The paper attributes this to massive activations in hidden states: the gate substantially reduces massive activations in the SDPA output, which in turn reduces BF16 numerical errors during training and suppresses spike formation (referencing Budzinskiy et al. 2025). The paper further traces massive activations as typically originating from layer-5 FFN outputs.

A few details

Why head-specific is necessary. A head-shared gate (one shared $W_{gate}$ across heads) is significantly weaker than head-specific. The authors attribute this to the fact that heads learn distinct semantic features; a uniform modulation would force their sparsity patterns to synchronize and erase head diversity. Head-specific adds only a small parameter overhead (one extra $\text{head_dim} \times \text{hidden_dim}$ matrix per layer), making the trade-off favorable.

Sigmoid beats SiLU. The paper mainly compares sigmoid and SiLU. SiLU is close but slightly weaker (PPL, MMLU, and GSM8k all marginally below sigmoid). Sigmoid’s advantage lies in its $[0, 1]$ output range and its natural tendency toward sparsity — many gate values are pushed near 0, realizing a hard filter.

Multiplicative beats additive. Switching the gate to addition ($\text{out} = \text{attn} + \text{gate}$) reduces the gain. The paper’s stated reason: the additive form at G1 still passes through a SiLU and gains some non-linearity, but its benefit is smaller than the multiplicative form.

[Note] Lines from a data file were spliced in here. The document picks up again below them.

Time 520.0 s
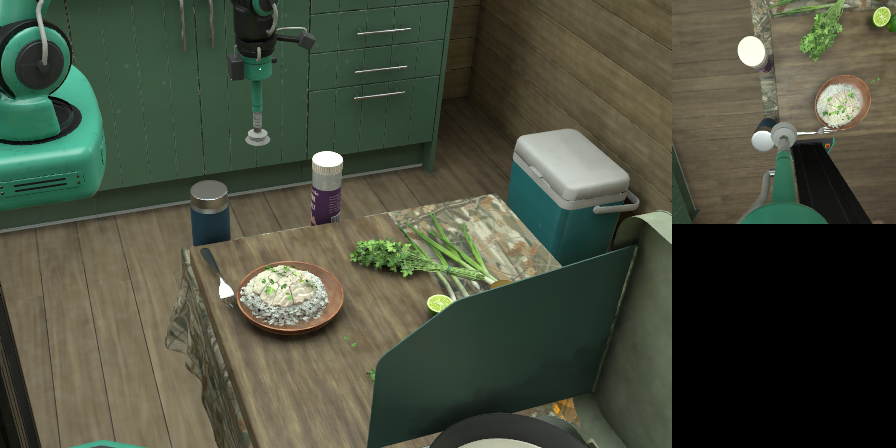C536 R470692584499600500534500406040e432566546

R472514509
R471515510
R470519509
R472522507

Relation to NSA and SwiGLU. NSA already implicitly uses gating, but it is coupled with sparse-attention design and not separately ablated. SwiGLU in the FFN is also a form of gating, but it acts on the channel dimension; the gate in this paper sits inside attention and acts on the token dimension. The two positions do not conflict, and the paper confirms that adding gated attention on top of a SwiGLU model still yields gains.

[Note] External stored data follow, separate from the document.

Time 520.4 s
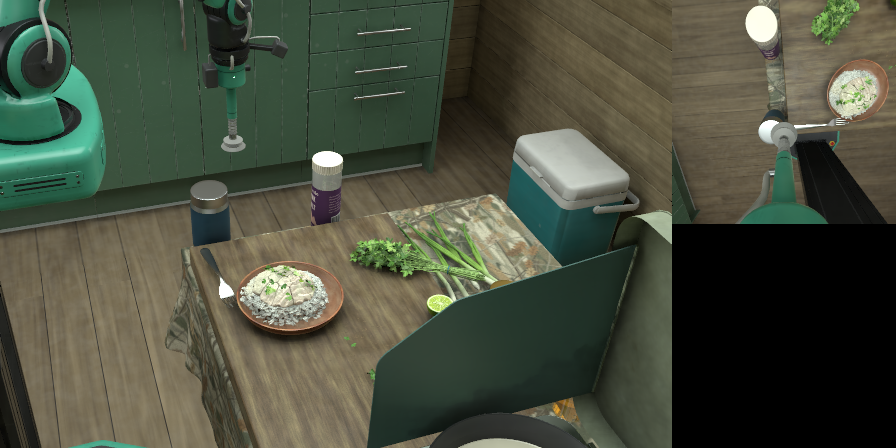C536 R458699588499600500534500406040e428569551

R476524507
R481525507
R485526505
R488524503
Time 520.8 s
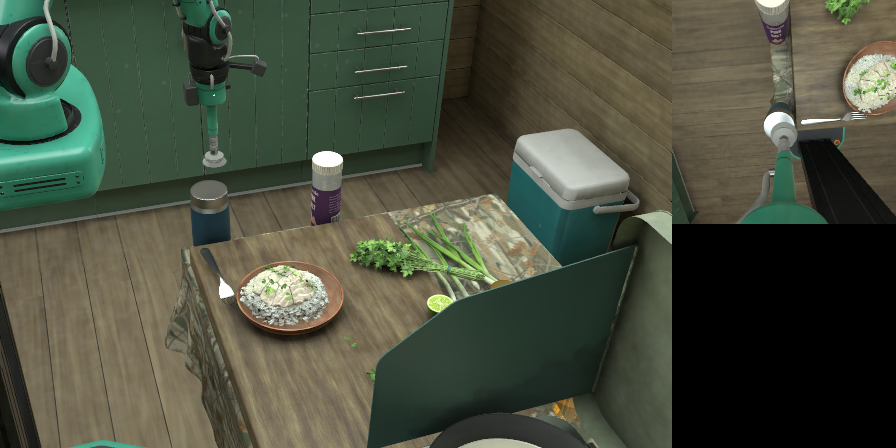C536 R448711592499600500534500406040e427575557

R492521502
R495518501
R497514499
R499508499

Mitigation vs elimination of attention sink. The paper uses different wording in different places: the abstract says “mitigates”, while the introduction, Section 5.2, and conclusion say “eliminates”. The BOS attention proportion drops from 46.7% to 4.8% (and at layer 21 from 83% to 4%) — the effect is close to elimination in practice, though not strictly zero.

Summary

Gated Attention adds a head-specific, elementwise sigmoid gate after the Scaled Dot-Product Attention output, with about ten lines of code changed. Across a systematic comparison of 30 variants, the configuration achieves a substantial PPL drop, a sharp reduction in training loss spikes, improved long-context extrapolation, and a dramatic weakening of attention sinks.

The methodological contribution is to isolate gating from the many confounding designs in prior work and evaluate its position and form independently. Switch Heads attributed gains to routing and NSA attributed gains to sparse-attention design; the experiments here show that gating itself contributes a substantial portion of the gain in both cases.